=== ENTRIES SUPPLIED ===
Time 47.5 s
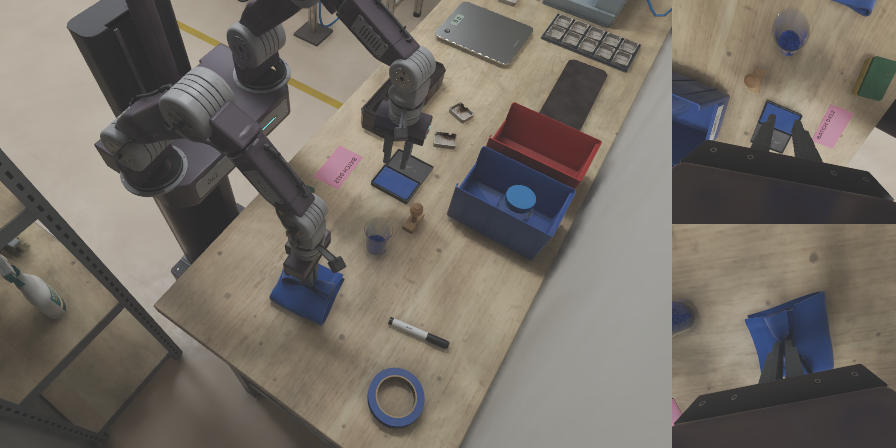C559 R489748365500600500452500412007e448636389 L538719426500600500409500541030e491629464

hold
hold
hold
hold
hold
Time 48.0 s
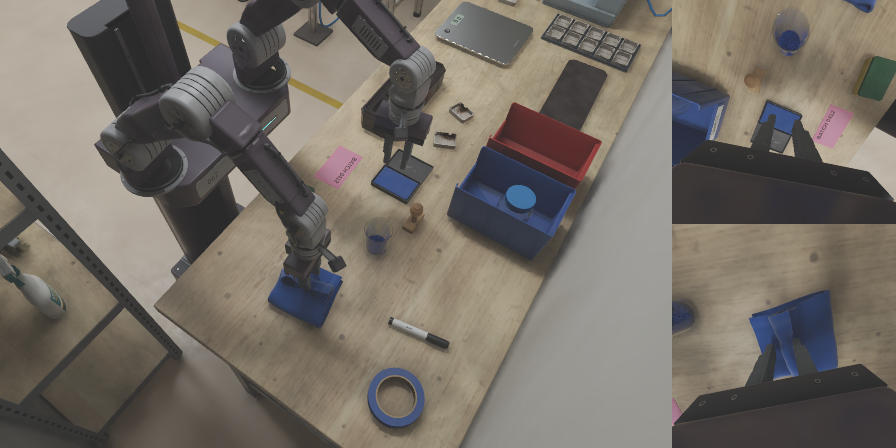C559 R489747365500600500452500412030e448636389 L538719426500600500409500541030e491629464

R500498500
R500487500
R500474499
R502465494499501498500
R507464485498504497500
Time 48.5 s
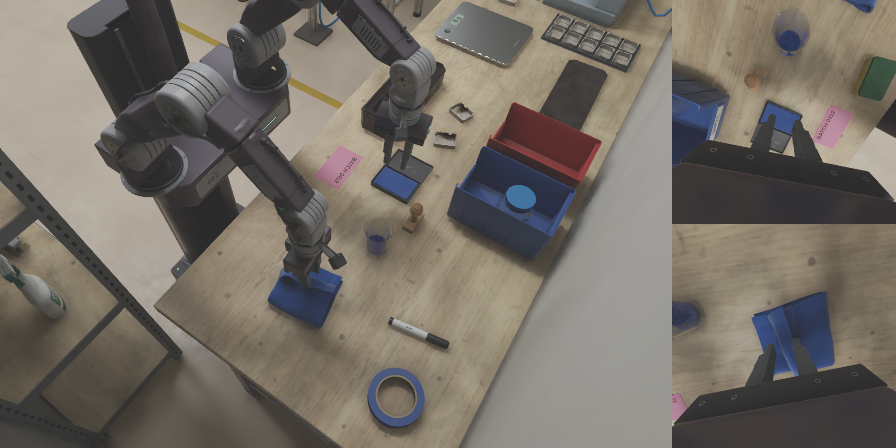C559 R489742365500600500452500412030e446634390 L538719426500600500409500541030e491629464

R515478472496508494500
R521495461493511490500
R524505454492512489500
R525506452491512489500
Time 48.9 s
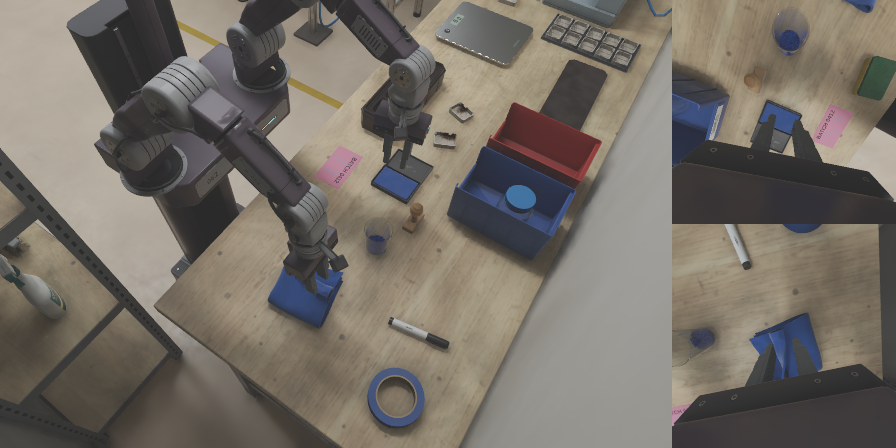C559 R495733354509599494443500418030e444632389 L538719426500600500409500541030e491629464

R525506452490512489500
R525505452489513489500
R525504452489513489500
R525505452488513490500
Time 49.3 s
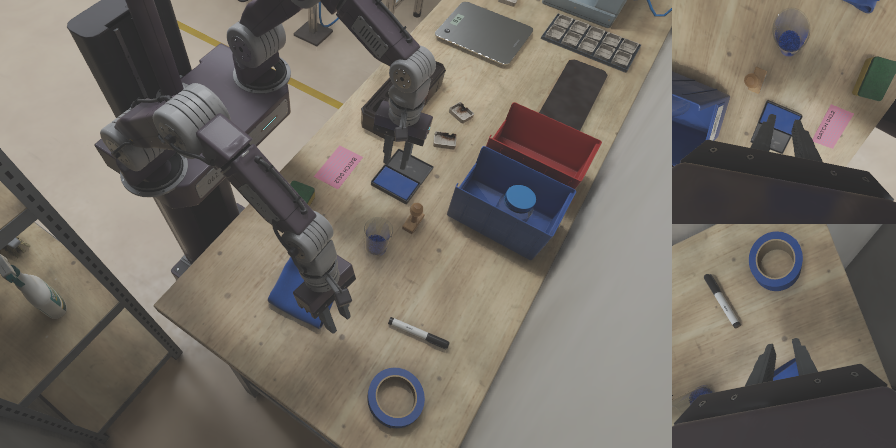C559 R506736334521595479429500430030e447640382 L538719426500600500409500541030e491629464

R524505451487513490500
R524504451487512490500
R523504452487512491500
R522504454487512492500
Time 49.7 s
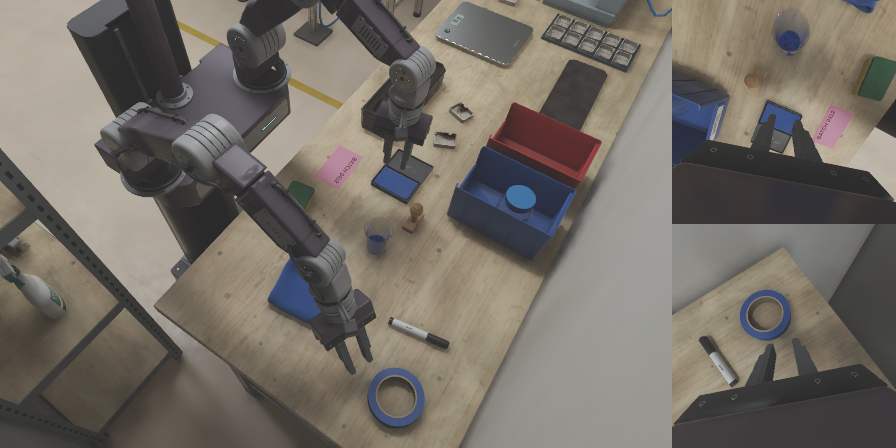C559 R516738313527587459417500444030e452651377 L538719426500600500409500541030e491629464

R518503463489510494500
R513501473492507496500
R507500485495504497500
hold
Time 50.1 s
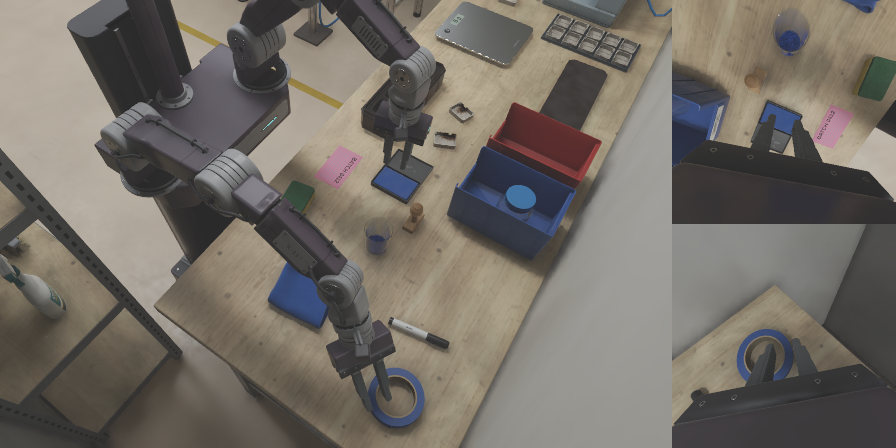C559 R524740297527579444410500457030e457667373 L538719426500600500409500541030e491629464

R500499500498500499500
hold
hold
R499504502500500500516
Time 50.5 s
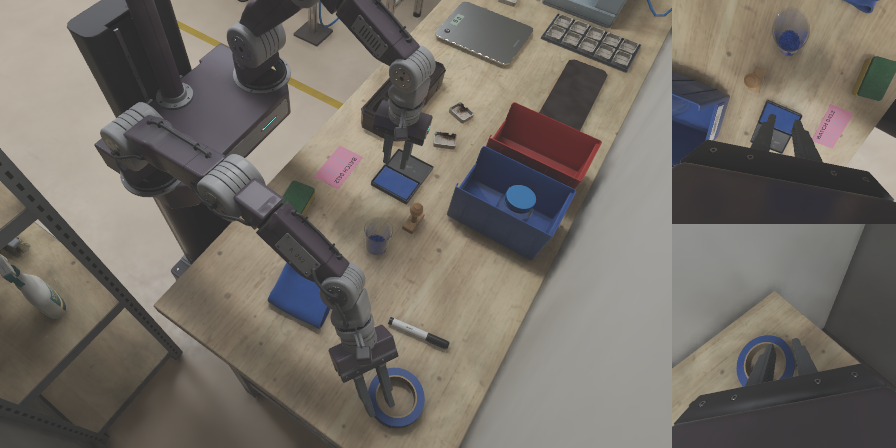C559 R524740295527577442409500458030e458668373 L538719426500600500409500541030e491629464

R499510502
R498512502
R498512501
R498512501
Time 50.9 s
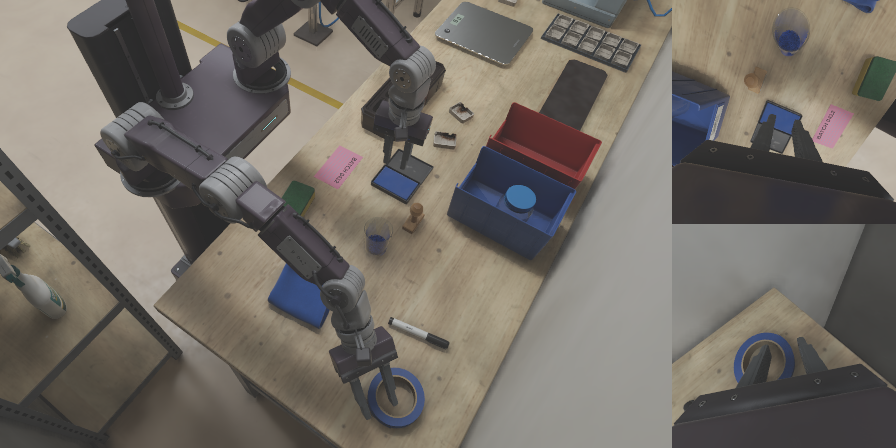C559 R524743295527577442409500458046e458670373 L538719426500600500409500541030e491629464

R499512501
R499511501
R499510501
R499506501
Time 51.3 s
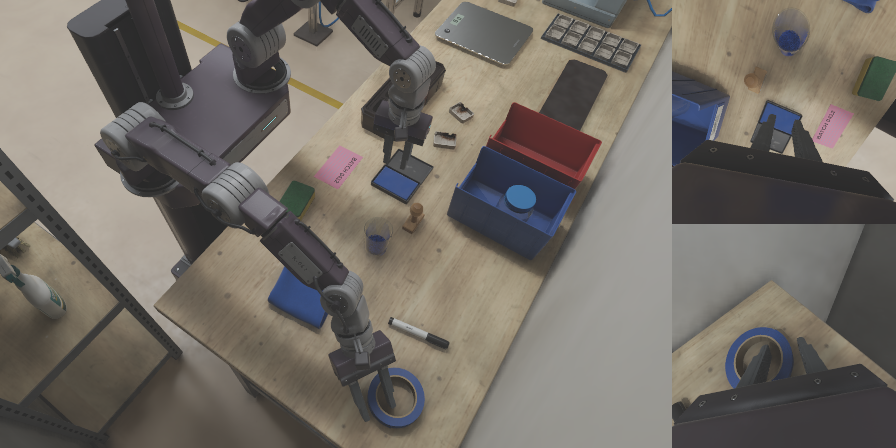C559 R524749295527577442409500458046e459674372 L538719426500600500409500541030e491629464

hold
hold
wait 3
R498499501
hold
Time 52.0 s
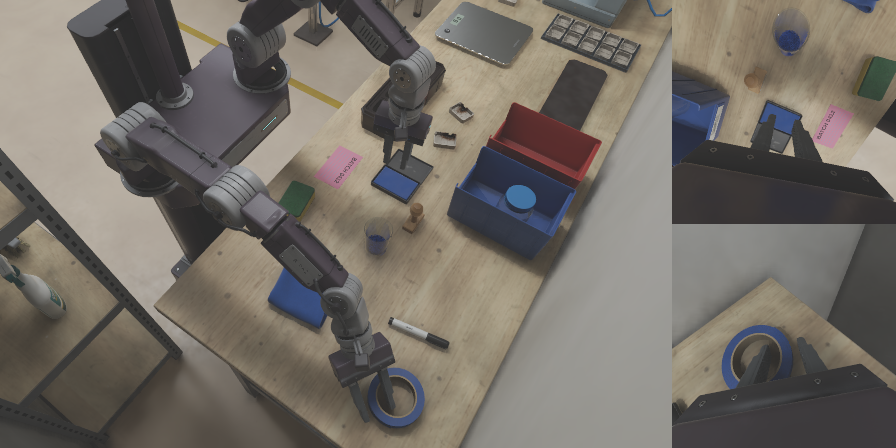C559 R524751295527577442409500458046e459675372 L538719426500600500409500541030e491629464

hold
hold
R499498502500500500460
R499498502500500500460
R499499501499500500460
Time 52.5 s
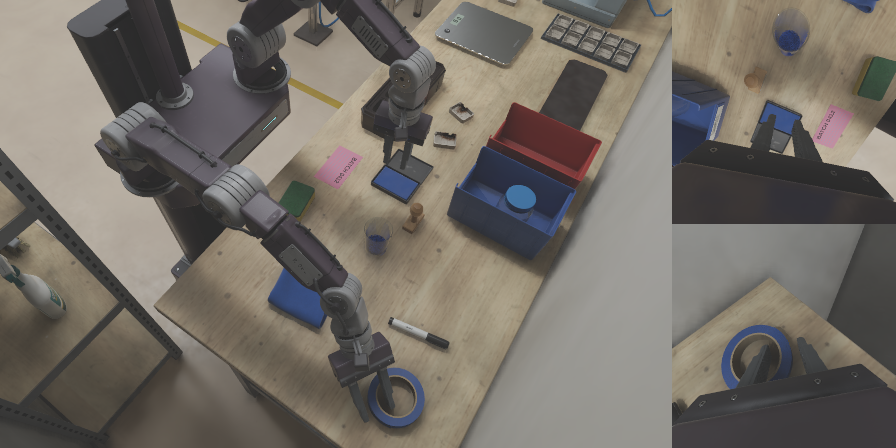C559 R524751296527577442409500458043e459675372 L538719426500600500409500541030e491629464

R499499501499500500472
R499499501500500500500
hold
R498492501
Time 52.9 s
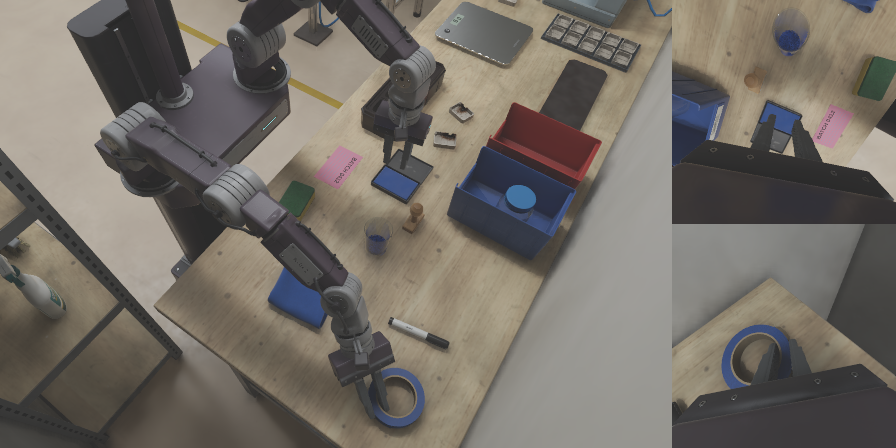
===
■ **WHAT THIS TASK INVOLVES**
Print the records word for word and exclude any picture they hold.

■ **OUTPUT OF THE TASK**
Time 47.5 s
C559 R489748365500600500452500412007e448636389 L538719426500600500409500541030e491629464

hold
hold
hold
hold
hold
Time 48.0 s
C559 R489747365500600500452500412030e448636389 L538719426500600500409500541030e491629464

R500498500
R500487500
R500474499
R502465494499501498500
R507464485498504497500
Time 48.5 s
C559 R489742365500600500452500412030e446634390 L538719426500600500409500541030e491629464

R515478472496508494500
R521495461493511490500
R524505454492512489500
R525506452491512489500
Time 48.9 s
C559 R495733354509599494443500418030e444632389 L538719426500600500409500541030e491629464

R525506452490512489500
R525505452489513489500
R525504452489513489500
R525505452488513490500
Time 49.3 s
C559 R506736334521595479429500430030e447640382 L538719426500600500409500541030e491629464

R524505451487513490500
R524504451487512490500
R523504452487512491500
R522504454487512492500
Time 49.7 s
C559 R516738313527587459417500444030e452651377 L538719426500600500409500541030e491629464

R518503463489510494500
R513501473492507496500
R507500485495504497500
hold
Time 50.1 s
C559 R524740297527579444410500457030e457667373 L538719426500600500409500541030e491629464

R500499500498500499500
hold
hold
R499504502500500500516
Time 50.5 s
C559 R524740295527577442409500458030e458668373 L538719426500600500409500541030e491629464

R499510502
R498512502
R498512501
R498512501
Time 50.9 s
C559 R524743295527577442409500458046e458670373 L538719426500600500409500541030e491629464

R499512501
R499511501
R499510501
R499506501
Time 51.3 s
C559 R524749295527577442409500458046e459674372 L538719426500600500409500541030e491629464

hold
hold
wait 3
R498499501
hold
Time 52.0 s
C559 R524751295527577442409500458046e459675372 L538719426500600500409500541030e491629464

hold
hold
R499498502500500500460
R499498502500500500460
R499499501499500500460
Time 52.5 s
C559 R524751296527577442409500458043e459675372 L538719426500600500409500541030e491629464

R499499501499500500472
R499499501500500500500
hold
R498492501
Time 52.9 s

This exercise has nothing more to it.